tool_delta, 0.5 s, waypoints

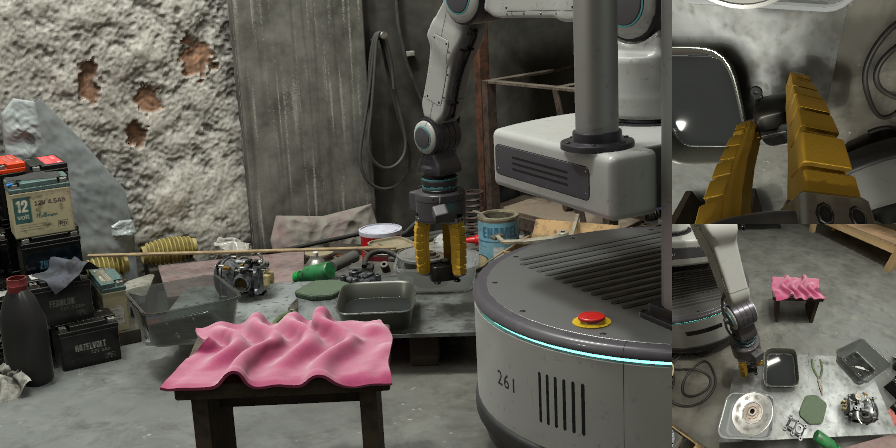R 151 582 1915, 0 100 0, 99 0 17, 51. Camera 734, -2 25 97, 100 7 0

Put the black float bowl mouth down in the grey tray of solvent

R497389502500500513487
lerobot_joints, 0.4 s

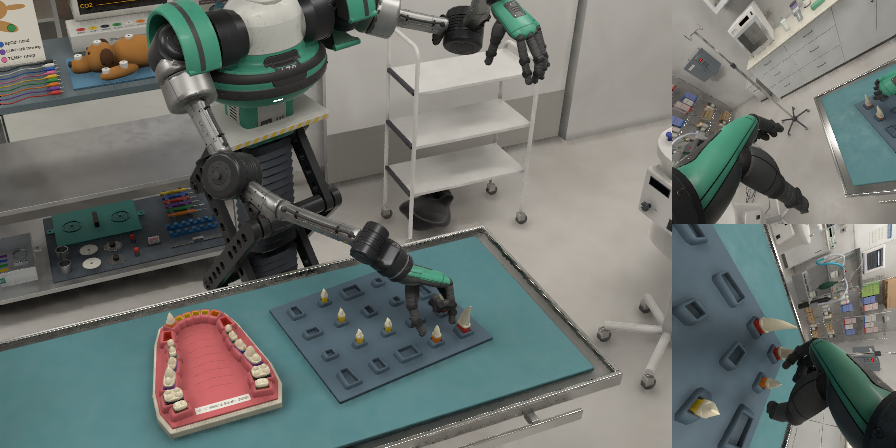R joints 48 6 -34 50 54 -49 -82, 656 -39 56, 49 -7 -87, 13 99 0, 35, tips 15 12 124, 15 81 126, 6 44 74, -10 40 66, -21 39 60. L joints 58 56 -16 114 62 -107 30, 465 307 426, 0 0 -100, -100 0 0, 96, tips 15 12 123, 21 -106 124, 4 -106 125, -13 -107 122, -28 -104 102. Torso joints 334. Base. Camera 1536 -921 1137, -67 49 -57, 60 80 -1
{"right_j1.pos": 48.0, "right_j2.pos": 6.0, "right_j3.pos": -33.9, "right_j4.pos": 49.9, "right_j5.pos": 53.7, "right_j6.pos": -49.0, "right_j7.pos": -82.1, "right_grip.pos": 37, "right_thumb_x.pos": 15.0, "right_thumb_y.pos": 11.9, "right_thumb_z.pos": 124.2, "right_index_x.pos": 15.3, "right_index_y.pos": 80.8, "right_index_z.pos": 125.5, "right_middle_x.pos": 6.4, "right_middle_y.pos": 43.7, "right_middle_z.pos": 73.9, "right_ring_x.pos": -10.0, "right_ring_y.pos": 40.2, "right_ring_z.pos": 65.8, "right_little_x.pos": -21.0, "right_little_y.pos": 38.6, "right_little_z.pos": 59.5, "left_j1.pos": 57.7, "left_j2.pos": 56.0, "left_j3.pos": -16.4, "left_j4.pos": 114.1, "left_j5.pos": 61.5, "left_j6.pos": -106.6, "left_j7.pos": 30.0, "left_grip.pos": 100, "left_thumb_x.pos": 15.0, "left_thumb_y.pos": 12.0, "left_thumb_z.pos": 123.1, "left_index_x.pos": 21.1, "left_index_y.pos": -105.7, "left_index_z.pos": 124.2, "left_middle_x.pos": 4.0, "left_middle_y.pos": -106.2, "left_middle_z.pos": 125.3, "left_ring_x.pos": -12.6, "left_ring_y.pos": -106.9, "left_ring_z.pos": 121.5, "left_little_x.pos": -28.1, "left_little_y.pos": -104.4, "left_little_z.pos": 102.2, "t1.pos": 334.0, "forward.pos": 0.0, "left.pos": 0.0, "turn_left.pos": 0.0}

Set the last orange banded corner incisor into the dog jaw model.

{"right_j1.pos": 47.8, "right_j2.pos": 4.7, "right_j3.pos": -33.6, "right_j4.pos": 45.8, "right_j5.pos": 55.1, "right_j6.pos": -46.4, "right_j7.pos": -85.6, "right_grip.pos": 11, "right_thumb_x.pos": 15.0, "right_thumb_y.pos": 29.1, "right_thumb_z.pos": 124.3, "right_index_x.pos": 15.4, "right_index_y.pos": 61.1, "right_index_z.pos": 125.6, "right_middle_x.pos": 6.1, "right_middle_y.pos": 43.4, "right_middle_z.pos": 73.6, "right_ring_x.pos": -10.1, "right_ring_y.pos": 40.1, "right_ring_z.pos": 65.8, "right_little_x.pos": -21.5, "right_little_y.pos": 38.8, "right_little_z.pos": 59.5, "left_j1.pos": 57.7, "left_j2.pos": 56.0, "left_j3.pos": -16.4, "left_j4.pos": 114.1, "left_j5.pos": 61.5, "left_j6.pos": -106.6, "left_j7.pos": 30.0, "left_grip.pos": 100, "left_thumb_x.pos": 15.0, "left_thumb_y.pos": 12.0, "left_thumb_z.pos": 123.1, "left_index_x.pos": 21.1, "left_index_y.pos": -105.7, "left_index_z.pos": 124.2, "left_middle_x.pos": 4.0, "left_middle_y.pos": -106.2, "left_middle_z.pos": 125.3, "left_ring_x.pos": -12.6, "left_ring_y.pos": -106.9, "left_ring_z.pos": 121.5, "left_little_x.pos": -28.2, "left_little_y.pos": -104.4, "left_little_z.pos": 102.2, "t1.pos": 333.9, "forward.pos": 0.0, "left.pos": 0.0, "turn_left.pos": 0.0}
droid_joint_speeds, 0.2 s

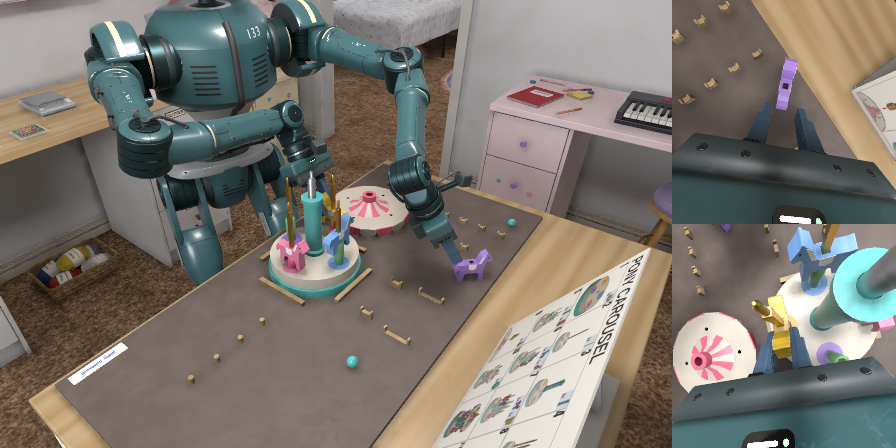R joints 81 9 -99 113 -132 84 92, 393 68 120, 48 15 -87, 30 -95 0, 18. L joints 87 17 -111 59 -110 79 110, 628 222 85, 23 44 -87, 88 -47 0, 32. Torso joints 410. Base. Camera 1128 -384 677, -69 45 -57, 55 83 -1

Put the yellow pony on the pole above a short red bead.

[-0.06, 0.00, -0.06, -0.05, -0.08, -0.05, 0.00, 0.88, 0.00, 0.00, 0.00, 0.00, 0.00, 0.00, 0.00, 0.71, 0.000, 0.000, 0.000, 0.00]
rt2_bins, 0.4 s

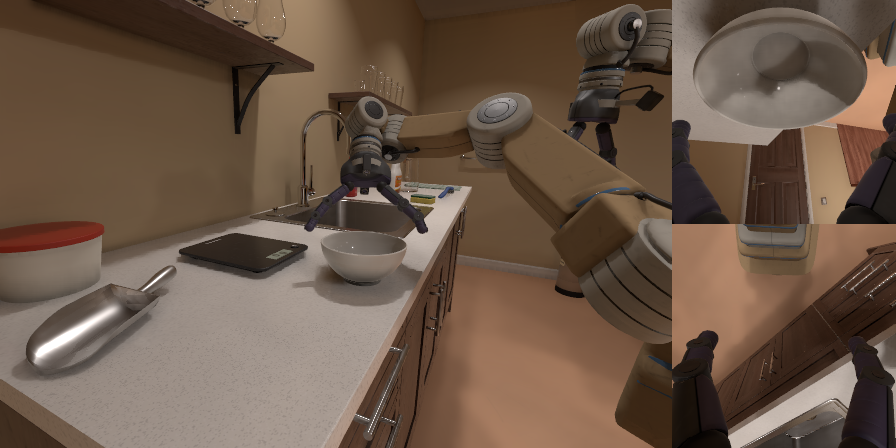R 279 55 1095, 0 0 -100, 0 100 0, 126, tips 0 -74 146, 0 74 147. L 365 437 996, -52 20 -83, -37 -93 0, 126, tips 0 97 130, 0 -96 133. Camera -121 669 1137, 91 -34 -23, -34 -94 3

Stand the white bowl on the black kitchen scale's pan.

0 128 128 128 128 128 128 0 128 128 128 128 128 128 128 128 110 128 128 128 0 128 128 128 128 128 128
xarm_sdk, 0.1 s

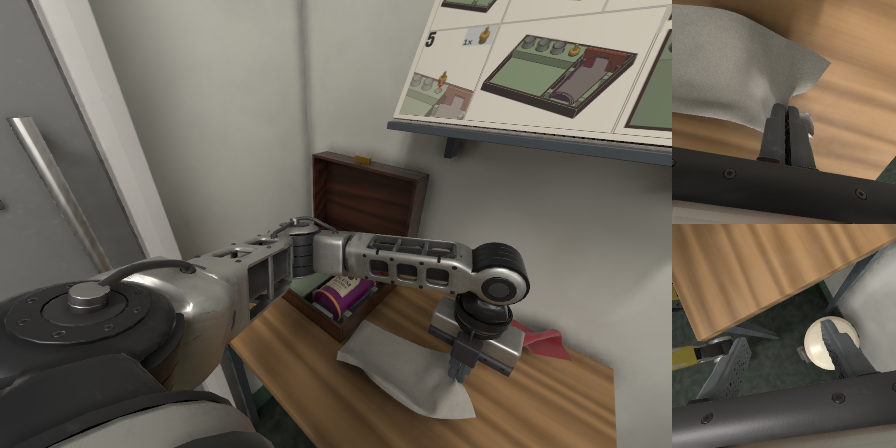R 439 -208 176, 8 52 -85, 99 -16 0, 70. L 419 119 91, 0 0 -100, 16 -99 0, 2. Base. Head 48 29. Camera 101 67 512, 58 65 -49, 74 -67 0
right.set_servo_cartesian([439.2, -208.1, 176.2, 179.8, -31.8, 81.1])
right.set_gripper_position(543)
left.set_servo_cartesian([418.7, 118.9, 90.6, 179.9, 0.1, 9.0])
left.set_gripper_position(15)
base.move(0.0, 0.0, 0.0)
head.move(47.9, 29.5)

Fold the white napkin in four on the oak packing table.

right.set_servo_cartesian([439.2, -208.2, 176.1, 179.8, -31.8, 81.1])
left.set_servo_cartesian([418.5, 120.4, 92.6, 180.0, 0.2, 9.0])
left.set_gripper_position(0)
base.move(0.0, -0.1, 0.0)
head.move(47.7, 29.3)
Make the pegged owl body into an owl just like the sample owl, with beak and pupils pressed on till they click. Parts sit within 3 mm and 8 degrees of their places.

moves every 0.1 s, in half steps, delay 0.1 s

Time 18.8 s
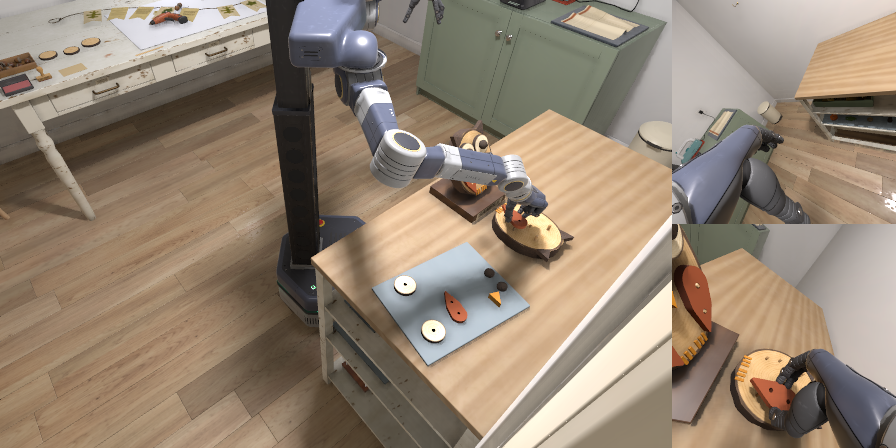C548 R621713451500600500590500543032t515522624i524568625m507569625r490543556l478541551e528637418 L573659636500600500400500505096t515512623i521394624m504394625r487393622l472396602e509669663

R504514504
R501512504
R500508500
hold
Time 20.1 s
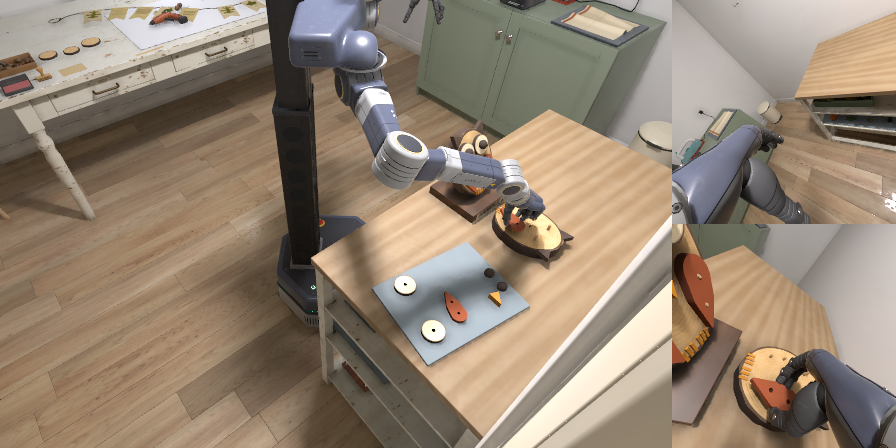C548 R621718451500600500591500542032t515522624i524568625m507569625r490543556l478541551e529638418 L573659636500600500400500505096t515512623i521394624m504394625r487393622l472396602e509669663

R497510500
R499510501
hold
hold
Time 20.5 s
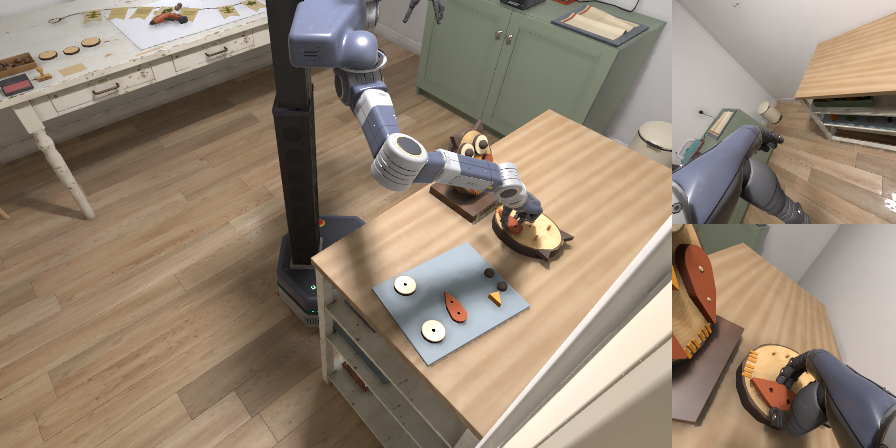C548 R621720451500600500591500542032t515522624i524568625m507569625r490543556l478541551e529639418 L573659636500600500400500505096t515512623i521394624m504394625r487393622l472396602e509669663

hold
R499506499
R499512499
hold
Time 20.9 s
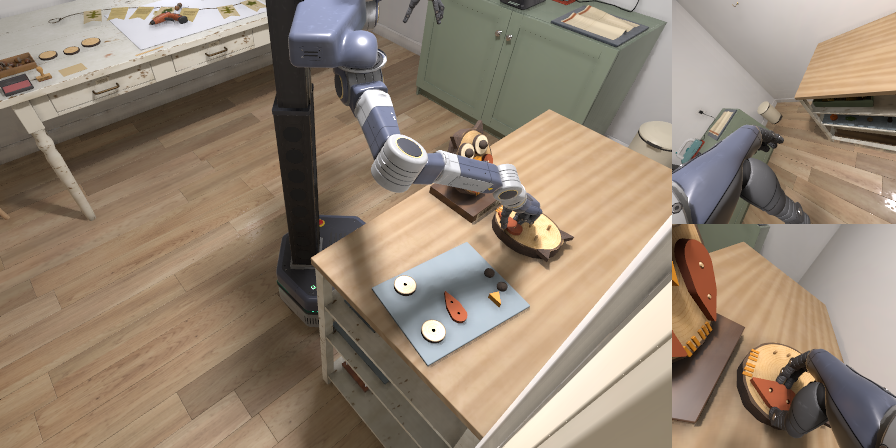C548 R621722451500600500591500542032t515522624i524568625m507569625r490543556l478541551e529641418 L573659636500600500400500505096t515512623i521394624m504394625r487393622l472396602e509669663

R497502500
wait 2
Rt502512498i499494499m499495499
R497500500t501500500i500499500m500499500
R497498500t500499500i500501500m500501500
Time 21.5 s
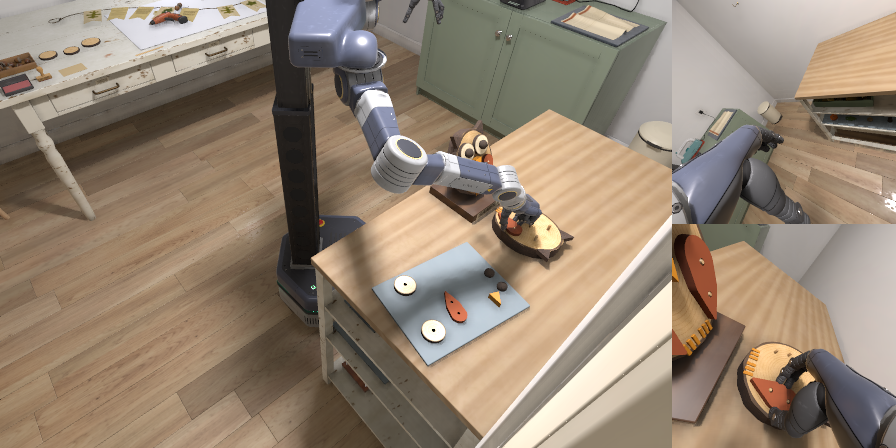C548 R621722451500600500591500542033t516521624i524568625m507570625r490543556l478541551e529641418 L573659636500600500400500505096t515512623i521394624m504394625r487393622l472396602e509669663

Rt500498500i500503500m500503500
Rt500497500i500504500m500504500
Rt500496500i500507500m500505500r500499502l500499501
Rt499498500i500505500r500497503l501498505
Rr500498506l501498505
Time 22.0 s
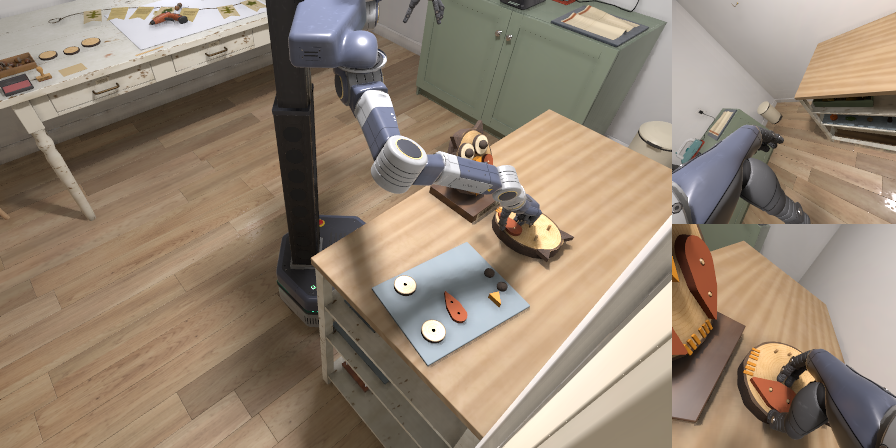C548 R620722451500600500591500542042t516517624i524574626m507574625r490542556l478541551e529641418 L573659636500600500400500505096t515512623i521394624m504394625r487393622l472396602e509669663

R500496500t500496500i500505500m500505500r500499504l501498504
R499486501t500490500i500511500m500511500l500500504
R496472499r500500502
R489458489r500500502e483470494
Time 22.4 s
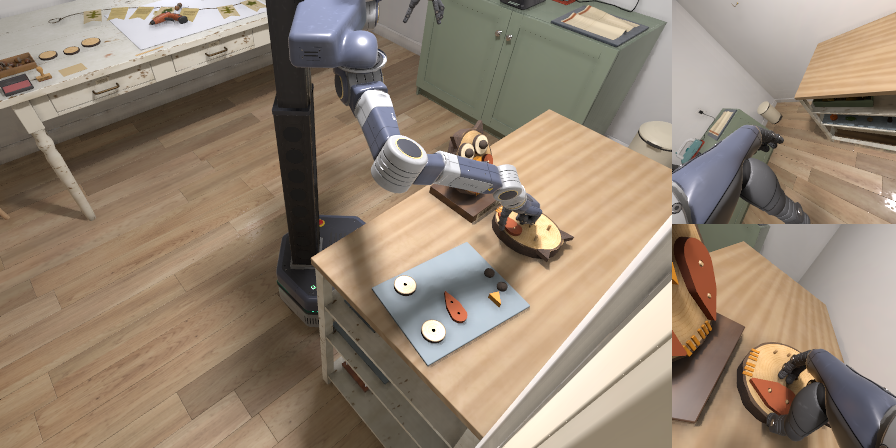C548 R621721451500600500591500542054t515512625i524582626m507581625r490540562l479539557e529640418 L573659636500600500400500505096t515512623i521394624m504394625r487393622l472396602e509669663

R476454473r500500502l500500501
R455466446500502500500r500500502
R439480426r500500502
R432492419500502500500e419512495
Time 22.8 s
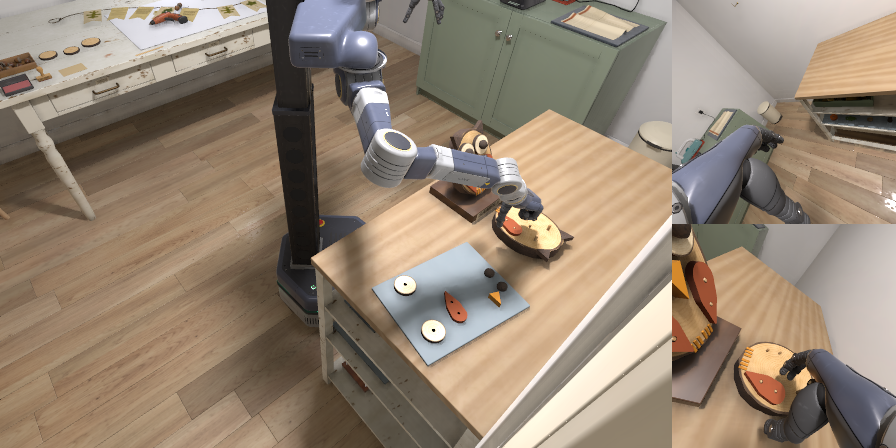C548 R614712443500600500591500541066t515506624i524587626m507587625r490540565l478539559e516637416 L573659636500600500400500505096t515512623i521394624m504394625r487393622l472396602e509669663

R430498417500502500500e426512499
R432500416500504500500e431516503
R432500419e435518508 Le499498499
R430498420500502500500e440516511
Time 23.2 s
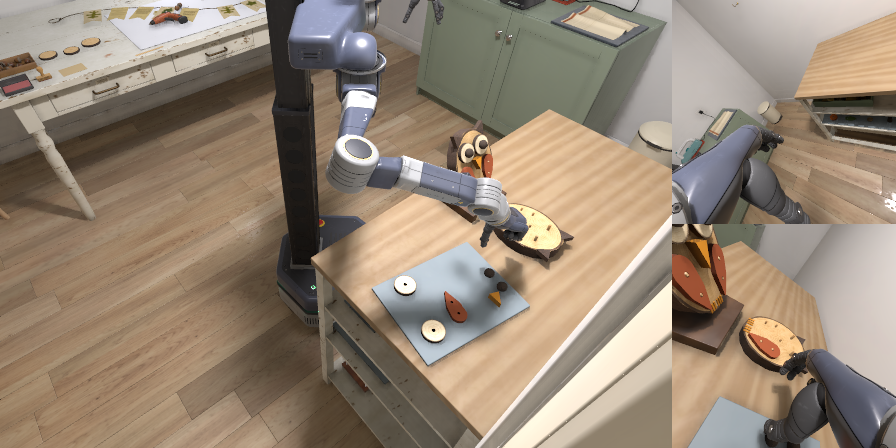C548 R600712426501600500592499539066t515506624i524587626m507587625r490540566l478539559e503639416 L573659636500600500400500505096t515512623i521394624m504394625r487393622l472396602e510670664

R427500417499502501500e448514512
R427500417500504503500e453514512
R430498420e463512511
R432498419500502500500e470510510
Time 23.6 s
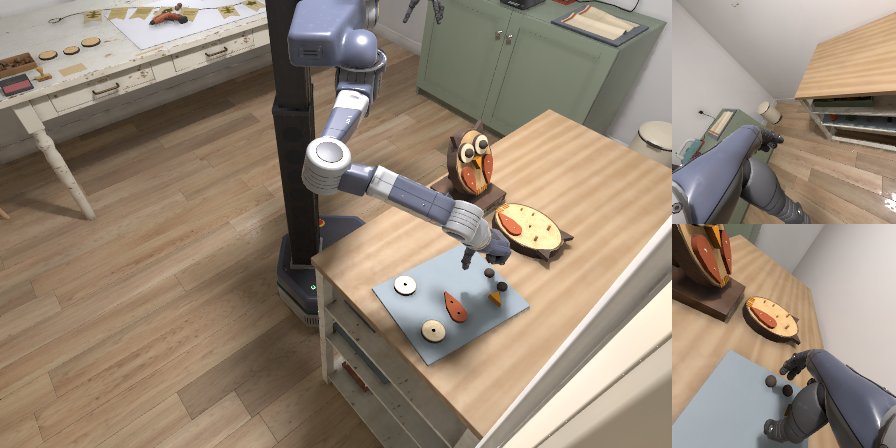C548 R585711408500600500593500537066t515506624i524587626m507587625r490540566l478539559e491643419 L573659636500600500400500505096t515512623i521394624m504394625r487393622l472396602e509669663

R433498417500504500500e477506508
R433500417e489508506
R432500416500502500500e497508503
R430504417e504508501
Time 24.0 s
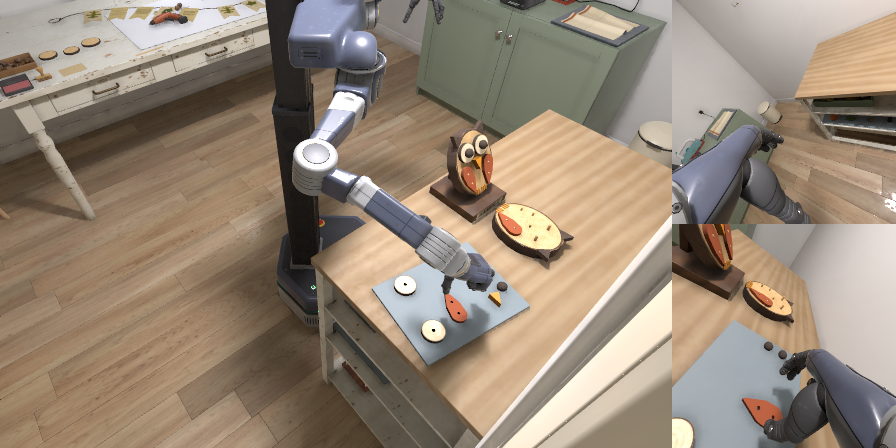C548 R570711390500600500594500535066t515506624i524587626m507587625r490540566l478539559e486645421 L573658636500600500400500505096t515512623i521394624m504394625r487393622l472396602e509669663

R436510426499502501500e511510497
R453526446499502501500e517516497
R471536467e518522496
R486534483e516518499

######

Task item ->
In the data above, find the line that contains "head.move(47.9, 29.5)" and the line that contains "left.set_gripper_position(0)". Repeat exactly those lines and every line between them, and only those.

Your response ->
head.move(47.9, 29.5)

Fold the white napkin in four on the oak packing table.

right.set_servo_cartesian([439.2, -208.2, 176.1, 179.8, -31.8, 81.1])
left.set_servo_cartesian([418.5, 120.4, 92.6, 180.0, 0.2, 9.0])
left.set_gripper_position(0)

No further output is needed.